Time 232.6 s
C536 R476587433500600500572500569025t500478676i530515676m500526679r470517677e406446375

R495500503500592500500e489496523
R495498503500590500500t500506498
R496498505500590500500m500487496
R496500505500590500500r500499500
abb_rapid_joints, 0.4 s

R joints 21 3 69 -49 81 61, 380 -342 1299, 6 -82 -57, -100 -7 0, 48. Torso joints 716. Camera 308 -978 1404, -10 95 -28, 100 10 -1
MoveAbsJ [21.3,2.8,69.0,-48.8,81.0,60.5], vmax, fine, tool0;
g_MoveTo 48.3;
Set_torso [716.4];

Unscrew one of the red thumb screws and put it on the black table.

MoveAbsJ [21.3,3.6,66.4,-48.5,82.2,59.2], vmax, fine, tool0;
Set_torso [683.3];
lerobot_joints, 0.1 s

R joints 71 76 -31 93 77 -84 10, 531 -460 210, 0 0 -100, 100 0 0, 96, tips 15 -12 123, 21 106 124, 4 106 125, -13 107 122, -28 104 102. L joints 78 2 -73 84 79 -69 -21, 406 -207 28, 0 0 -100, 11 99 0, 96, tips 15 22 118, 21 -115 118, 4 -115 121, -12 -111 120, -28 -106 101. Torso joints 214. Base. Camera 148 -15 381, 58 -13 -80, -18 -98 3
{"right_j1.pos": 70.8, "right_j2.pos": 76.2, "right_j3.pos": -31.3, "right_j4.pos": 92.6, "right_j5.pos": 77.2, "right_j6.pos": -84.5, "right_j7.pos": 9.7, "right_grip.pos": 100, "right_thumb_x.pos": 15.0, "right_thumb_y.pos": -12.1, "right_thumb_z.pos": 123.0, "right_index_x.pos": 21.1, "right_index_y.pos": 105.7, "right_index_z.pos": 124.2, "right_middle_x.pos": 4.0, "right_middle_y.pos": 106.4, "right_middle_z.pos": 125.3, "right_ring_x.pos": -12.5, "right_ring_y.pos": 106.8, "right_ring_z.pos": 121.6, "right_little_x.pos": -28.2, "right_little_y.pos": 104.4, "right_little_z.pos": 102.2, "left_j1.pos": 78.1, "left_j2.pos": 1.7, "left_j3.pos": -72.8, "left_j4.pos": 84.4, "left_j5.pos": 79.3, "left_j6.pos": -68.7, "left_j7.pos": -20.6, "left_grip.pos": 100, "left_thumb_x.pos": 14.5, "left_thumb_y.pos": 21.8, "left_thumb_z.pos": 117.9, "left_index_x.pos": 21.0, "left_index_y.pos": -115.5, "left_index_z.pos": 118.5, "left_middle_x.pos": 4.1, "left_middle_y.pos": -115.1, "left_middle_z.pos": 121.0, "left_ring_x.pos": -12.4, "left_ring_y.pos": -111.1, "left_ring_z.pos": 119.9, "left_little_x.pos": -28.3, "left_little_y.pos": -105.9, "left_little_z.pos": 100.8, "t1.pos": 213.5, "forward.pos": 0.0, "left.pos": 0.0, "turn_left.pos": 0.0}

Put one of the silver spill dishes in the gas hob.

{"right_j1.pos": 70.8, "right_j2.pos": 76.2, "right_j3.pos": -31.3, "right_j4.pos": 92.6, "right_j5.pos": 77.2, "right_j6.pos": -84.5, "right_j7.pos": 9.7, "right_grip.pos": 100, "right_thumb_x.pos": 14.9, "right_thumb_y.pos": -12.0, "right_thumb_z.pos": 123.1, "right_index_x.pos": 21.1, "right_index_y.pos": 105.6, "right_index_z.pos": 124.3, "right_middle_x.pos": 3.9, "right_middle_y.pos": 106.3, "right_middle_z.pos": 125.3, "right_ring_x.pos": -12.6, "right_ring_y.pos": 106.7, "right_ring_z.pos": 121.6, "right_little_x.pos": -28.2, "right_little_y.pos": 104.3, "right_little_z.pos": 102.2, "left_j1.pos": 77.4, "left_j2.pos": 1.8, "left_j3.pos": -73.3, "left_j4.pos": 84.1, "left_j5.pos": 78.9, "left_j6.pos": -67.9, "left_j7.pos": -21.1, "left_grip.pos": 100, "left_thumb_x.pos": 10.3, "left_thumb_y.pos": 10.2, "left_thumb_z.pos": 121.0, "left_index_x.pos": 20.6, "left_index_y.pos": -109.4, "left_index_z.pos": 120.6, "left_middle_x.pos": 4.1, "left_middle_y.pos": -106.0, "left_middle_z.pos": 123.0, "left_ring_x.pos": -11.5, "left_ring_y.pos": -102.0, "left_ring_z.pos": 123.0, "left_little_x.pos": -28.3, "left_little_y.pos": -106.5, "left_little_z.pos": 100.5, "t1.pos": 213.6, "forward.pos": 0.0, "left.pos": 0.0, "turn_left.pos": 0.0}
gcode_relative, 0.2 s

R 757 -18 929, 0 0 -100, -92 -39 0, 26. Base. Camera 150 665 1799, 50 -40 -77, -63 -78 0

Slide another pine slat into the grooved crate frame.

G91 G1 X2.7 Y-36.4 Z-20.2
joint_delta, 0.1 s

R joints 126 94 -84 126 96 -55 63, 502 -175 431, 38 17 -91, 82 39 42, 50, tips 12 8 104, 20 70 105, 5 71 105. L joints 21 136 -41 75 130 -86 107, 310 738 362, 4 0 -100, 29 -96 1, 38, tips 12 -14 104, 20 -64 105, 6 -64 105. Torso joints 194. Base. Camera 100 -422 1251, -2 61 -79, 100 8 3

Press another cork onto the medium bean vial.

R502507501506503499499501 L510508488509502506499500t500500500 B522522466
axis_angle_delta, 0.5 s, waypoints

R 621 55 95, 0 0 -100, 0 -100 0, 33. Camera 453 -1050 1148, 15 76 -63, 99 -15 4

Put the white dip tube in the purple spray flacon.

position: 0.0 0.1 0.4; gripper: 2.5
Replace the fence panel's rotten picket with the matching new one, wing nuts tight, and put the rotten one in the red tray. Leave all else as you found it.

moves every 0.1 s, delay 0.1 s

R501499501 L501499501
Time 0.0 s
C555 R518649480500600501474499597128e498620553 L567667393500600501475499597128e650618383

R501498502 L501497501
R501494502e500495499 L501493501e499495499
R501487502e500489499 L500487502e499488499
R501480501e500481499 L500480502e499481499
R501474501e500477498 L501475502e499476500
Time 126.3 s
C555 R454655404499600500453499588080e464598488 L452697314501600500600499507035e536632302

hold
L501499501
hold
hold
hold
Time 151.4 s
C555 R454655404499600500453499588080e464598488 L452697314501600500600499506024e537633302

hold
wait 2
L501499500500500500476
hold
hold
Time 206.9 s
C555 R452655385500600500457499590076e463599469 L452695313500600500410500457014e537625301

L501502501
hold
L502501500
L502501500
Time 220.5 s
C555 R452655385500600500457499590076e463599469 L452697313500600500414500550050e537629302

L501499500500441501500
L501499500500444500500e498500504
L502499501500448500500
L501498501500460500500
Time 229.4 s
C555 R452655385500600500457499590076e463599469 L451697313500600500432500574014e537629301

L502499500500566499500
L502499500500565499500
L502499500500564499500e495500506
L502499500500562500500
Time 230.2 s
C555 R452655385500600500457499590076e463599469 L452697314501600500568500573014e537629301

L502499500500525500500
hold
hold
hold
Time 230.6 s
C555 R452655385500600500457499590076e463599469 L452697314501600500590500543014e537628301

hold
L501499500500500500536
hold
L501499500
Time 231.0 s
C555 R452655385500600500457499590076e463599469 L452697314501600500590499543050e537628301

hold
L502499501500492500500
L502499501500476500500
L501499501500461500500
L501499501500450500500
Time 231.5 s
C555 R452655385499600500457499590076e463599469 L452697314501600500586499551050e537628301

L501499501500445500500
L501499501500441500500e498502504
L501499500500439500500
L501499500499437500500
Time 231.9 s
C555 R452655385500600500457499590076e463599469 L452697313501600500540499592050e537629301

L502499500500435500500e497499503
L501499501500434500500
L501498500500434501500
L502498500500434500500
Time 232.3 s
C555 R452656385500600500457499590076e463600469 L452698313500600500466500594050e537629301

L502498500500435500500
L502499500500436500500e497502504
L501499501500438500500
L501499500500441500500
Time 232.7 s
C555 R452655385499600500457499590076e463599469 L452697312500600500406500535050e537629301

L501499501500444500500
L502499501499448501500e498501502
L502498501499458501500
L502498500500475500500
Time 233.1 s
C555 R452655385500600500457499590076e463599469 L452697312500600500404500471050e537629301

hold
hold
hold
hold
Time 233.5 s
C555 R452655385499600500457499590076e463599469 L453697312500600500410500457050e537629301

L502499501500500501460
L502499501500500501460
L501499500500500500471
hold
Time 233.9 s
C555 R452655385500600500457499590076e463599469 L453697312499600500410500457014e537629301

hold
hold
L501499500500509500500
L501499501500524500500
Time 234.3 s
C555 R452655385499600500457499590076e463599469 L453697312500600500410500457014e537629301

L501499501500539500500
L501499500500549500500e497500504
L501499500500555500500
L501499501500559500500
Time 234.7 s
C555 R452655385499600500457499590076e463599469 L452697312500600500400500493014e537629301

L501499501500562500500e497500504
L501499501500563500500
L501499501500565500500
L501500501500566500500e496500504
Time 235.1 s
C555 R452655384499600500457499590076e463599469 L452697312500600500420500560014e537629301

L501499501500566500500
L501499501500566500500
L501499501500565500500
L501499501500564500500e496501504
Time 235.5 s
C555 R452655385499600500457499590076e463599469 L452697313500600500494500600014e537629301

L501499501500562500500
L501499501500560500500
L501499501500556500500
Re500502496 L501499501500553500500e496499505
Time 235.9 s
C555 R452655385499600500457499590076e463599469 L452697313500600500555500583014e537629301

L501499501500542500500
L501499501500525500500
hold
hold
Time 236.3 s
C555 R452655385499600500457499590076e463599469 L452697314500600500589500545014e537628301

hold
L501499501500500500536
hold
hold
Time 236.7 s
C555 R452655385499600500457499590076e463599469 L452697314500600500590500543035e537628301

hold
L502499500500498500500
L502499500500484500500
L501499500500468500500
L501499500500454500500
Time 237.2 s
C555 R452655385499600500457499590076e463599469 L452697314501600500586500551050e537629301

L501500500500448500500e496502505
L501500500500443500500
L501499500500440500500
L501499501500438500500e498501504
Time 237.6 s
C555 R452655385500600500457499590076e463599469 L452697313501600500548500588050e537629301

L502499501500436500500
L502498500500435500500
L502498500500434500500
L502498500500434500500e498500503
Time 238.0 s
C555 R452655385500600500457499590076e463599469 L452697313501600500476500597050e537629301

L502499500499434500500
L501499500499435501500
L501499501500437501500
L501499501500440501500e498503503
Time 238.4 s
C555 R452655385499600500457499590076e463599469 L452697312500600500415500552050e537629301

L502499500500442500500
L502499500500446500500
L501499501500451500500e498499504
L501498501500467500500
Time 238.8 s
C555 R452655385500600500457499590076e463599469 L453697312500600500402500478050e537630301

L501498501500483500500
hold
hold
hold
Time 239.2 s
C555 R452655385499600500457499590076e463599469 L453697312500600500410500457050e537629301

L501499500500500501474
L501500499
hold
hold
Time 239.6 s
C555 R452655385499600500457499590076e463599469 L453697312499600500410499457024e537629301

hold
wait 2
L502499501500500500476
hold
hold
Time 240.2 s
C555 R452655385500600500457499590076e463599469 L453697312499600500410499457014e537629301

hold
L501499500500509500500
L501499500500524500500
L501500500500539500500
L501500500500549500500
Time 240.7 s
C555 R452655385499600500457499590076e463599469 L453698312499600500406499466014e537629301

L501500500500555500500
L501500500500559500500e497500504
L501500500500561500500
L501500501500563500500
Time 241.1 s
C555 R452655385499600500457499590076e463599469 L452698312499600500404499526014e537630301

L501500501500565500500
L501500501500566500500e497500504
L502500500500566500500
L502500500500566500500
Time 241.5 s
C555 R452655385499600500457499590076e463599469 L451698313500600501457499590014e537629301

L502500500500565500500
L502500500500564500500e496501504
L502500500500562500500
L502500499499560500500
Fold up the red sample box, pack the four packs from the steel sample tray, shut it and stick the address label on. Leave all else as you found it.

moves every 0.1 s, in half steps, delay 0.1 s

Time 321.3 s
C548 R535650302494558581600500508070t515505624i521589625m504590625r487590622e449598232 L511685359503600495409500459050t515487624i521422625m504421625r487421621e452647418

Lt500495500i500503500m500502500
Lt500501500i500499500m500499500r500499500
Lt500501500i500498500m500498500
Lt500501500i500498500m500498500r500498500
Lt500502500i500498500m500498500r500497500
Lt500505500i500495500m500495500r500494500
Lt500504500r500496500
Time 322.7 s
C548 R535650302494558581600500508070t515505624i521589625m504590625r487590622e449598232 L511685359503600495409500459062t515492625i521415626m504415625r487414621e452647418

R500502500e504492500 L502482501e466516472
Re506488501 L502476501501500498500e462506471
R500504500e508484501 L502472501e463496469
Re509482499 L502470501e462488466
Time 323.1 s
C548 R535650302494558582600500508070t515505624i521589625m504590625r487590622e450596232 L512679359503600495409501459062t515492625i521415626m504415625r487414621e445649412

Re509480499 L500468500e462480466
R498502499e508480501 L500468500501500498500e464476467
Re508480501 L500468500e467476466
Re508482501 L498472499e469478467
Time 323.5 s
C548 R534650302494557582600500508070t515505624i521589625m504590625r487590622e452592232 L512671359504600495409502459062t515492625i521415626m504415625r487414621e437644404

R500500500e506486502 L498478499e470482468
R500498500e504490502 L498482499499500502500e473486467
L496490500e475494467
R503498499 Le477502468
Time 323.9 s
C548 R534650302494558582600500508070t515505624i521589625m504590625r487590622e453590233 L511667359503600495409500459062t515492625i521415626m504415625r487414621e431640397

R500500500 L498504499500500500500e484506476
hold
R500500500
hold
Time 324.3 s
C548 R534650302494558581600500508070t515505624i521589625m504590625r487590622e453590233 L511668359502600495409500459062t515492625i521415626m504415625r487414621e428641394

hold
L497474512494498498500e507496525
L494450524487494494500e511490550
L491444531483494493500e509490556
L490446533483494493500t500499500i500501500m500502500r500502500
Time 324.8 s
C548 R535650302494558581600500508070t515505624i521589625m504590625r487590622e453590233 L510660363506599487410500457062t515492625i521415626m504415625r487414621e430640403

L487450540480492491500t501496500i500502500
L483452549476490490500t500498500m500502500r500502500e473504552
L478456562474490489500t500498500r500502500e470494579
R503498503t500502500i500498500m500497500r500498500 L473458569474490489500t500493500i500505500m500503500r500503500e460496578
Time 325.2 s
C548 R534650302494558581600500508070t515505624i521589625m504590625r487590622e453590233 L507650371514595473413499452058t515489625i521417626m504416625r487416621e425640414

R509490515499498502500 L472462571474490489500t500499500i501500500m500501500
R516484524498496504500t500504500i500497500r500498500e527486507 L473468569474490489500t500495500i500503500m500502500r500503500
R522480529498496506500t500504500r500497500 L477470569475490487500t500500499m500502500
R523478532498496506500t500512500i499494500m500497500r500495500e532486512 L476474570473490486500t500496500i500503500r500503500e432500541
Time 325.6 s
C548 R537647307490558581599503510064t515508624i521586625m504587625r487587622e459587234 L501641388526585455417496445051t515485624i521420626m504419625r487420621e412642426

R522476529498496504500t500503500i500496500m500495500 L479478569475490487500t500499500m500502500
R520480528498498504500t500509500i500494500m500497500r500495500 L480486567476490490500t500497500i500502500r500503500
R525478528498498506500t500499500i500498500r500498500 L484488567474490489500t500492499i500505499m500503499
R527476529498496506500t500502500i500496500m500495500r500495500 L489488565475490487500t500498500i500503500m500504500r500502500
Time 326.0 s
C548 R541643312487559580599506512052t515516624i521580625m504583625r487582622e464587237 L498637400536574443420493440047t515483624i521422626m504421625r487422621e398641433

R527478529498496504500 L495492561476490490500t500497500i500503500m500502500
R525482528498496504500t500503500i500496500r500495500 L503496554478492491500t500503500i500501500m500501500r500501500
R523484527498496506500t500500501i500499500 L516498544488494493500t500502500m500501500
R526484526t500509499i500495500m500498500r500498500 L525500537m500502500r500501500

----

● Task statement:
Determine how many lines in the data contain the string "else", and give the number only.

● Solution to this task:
2